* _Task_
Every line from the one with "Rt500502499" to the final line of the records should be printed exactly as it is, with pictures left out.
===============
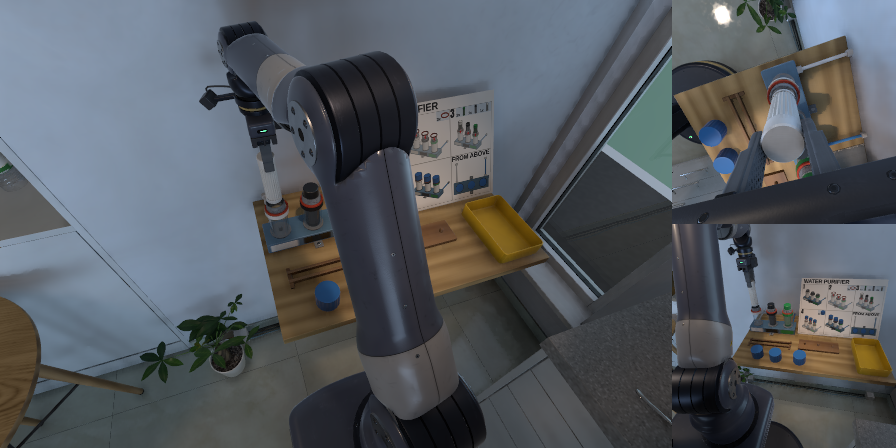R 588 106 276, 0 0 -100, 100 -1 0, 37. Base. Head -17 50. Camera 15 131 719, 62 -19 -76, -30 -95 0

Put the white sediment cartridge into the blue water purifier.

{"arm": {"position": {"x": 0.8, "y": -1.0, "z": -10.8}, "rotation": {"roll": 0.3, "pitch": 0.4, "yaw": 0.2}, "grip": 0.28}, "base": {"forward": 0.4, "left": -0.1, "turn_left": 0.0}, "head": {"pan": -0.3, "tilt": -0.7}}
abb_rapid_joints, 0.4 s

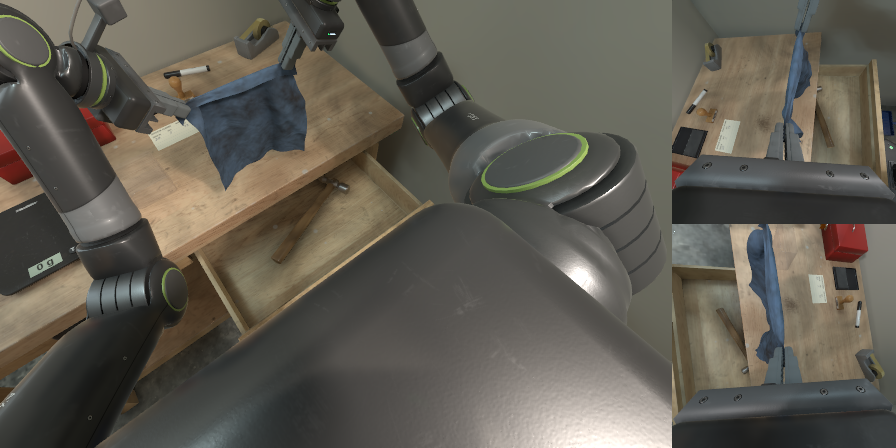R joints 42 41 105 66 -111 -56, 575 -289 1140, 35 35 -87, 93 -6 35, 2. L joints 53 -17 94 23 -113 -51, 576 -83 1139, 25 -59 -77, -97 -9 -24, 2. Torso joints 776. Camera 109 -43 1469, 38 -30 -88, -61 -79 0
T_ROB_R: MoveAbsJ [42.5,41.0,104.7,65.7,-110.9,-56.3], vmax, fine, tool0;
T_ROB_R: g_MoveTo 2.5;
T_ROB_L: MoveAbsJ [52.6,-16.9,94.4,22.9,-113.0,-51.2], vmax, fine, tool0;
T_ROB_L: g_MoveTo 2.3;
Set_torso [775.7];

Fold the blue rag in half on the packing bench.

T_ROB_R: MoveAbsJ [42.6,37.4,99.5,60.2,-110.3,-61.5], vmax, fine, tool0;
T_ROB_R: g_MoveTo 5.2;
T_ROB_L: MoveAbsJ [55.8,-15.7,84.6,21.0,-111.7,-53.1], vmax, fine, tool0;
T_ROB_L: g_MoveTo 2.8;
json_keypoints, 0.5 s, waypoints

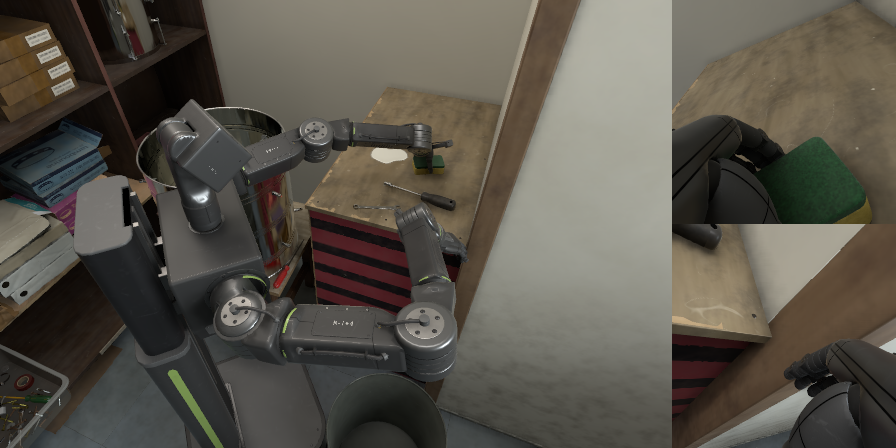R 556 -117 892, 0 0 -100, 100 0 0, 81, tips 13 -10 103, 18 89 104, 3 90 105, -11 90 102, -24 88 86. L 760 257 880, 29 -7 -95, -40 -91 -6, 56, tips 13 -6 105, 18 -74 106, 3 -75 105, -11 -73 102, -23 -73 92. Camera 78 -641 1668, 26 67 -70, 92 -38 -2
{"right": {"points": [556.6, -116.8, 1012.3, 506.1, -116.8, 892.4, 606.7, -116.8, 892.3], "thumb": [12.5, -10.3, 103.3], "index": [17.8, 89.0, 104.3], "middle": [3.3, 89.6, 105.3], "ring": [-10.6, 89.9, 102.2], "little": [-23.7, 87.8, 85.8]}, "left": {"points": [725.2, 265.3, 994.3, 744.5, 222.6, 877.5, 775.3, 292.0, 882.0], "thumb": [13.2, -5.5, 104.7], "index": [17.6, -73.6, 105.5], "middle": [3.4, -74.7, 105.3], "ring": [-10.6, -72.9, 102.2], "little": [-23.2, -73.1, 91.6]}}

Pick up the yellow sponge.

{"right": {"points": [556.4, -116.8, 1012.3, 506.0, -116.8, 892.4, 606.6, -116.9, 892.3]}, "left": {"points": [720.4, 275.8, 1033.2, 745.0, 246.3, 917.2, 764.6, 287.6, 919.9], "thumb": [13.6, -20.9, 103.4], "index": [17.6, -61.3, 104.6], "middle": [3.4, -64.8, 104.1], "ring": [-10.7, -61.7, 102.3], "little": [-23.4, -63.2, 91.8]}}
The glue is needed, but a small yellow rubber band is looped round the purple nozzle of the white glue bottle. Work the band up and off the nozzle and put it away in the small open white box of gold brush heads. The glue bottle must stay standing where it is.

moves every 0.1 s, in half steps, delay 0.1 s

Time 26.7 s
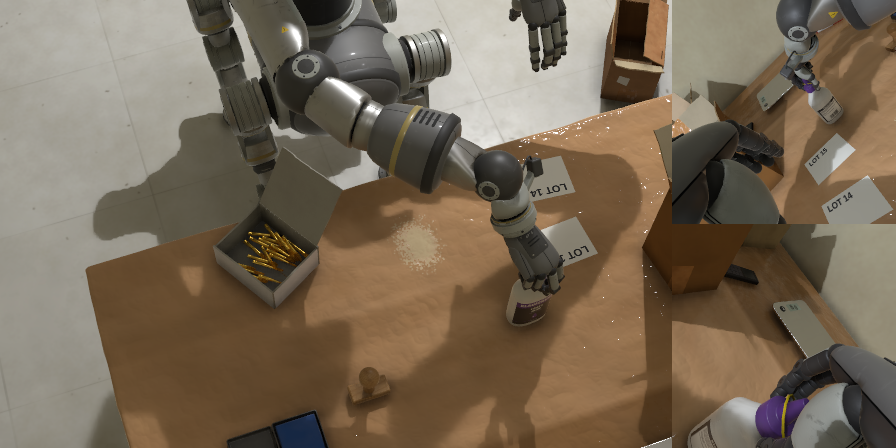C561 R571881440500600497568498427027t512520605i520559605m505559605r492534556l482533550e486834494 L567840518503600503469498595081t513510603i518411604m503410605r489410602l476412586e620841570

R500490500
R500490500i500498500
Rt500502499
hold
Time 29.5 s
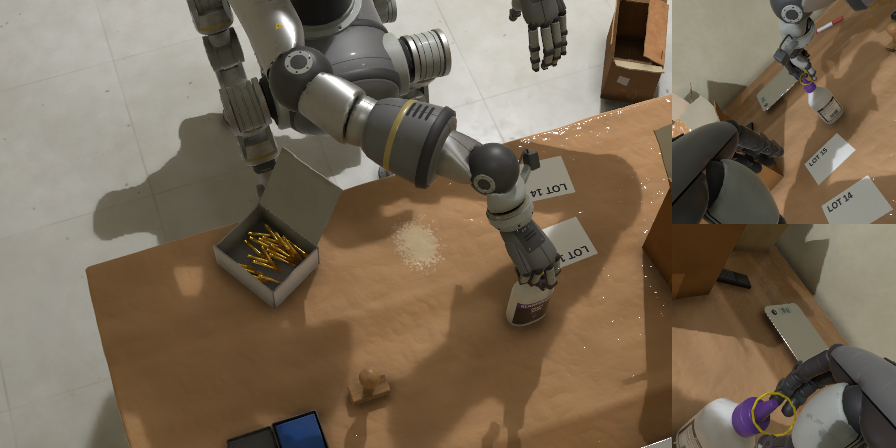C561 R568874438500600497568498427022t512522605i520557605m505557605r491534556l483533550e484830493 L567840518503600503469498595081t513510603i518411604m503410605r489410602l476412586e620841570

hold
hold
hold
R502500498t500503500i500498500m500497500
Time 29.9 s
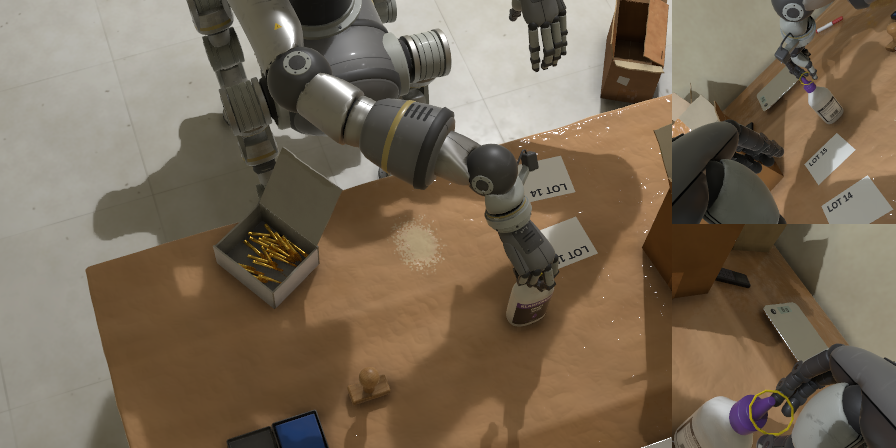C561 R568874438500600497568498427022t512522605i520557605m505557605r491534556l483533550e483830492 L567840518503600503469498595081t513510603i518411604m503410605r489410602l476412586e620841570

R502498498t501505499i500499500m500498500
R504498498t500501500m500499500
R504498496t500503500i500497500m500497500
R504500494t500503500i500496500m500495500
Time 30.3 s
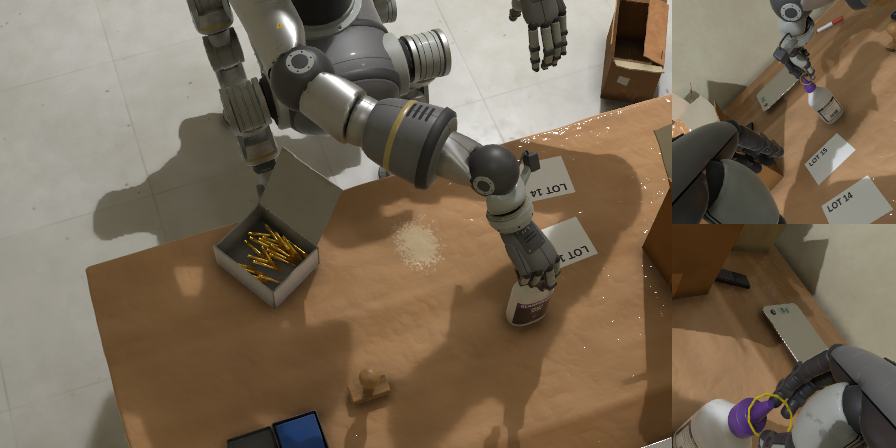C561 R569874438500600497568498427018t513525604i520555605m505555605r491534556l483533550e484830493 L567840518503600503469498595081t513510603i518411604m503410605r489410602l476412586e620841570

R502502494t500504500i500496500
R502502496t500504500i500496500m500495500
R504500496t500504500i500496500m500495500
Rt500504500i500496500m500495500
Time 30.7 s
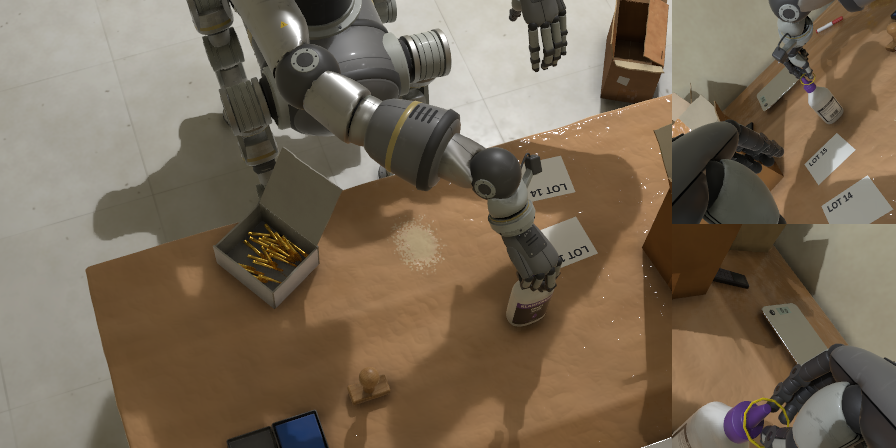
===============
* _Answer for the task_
Rt500502499
hold
Time 29.5 s
C561 R568874438500600497568498427022t512522605i520557605m505557605r491534556l483533550e484830493 L567840518503600503469498595081t513510603i518411604m503410605r489410602l476412586e620841570

hold
hold
hold
R502500498t500503500i500498500m500497500
Time 29.9 s
C561 R568874438500600497568498427022t512522605i520557605m505557605r491534556l483533550e483830492 L567840518503600503469498595081t513510603i518411604m503410605r489410602l476412586e620841570

R502498498t501505499i500499500m500498500
R504498498t500501500m500499500
R504498496t500503500i500497500m500497500
R504500494t500503500i500496500m500495500
Time 30.3 s
C561 R569874438500600497568498427018t513525604i520555605m505555605r491534556l483533550e484830493 L567840518503600503469498595081t513510603i518411604m503410605r489410602l476412586e620841570

R502502494t500504500i500496500
R502502496t500504500i500496500m500495500
R504500496t500504500i500496500m500495500
Rt500504500i500496500m500495500
Time 30.7 s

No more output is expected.